Bottom line up front: I want to scrape the jobs from this website: https://www.gdit.com/careers/search/?q=bossier%20city, but I keep getting the javascript base page. If you inspect the page, you can see the jobs are listed in h3 tags but no matter what I do, the jobs don't pull up.
- I tried the following beautiful soup code:
url = "https://www.gdit.com/careers/search/?q=bossier%20city"
html_text = requests.get(url).text
soup = BeautifulSoup(html_text, "html.parser")
print(soup) # for testing purposes
for job in soup.find_all('h3'):
print(job)
- I tried ScraperAPI which I thought was supposed to load javascript for you:
url = "https://www.gdit.com/careers/search/?q=bossier%20city"
params = {'api_key': "MY-API-KEY", 'url': url}
response = requests.get('http://api.scraperapi.com/', params=params)

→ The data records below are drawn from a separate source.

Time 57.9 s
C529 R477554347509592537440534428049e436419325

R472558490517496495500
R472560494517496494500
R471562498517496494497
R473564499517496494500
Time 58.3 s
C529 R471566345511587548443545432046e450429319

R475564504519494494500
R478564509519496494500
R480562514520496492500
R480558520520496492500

print(response.text) # No H3 tags of any kind
- I tried html-requests:
session = HTMLSession()
r = session.get("https://www.gdit.com/careers/search/?q=bossier%20city")
data = r.html.render()
print(data)
- I tried Selenium first and then parsing it to beautifulsoup:
global driver
options = webdriver.ChromeOptions()
options.add_argument("start-maximized")
options.add_experimental_option("excludeSwitches", ["enable-automation"])
options.add_experimental_option("detach", True)

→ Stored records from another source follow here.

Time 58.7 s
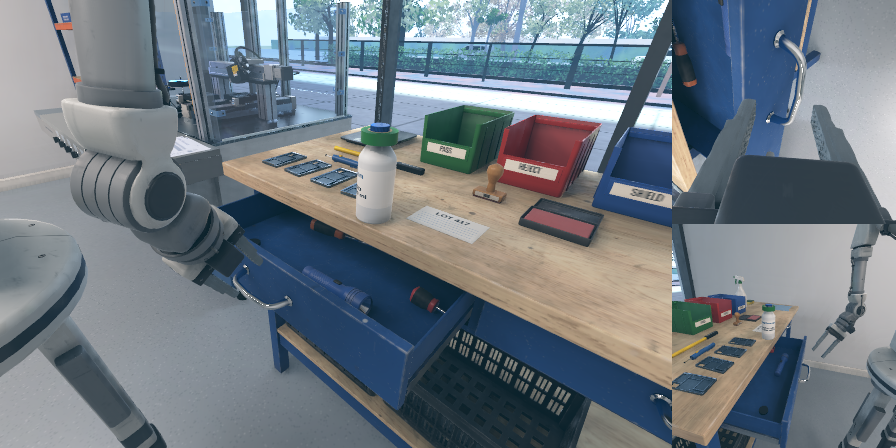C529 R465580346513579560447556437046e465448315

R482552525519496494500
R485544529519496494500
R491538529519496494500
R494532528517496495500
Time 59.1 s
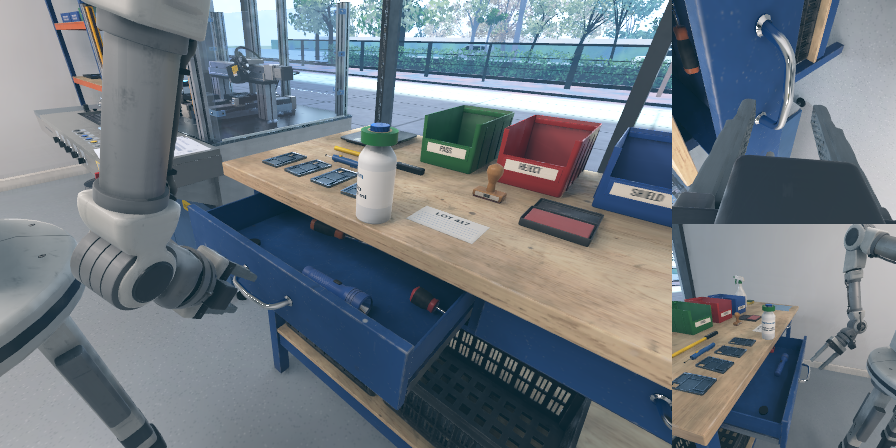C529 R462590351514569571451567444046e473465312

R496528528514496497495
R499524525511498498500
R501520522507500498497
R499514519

options.add_experimental_option('useAutomationExtension', False)
try:
driver = webdriver.Chrome(chrome_options=options, executable_path=r'C:\Users\Notebook\Documents\chromedriver.exe')
driver.get(url)
page_source = driver.page_source
soup = BeautifulSoup(page_source, "html.parser")
time.sleep(2)
print(soup)
except exceptions.WebDriverException:
print("You need to download a new version of the Chromedriver.")
Nothing works. Do I have to mimic a user entering Bossier City first and then retrieve the return? Anyways, any help would be appreciated.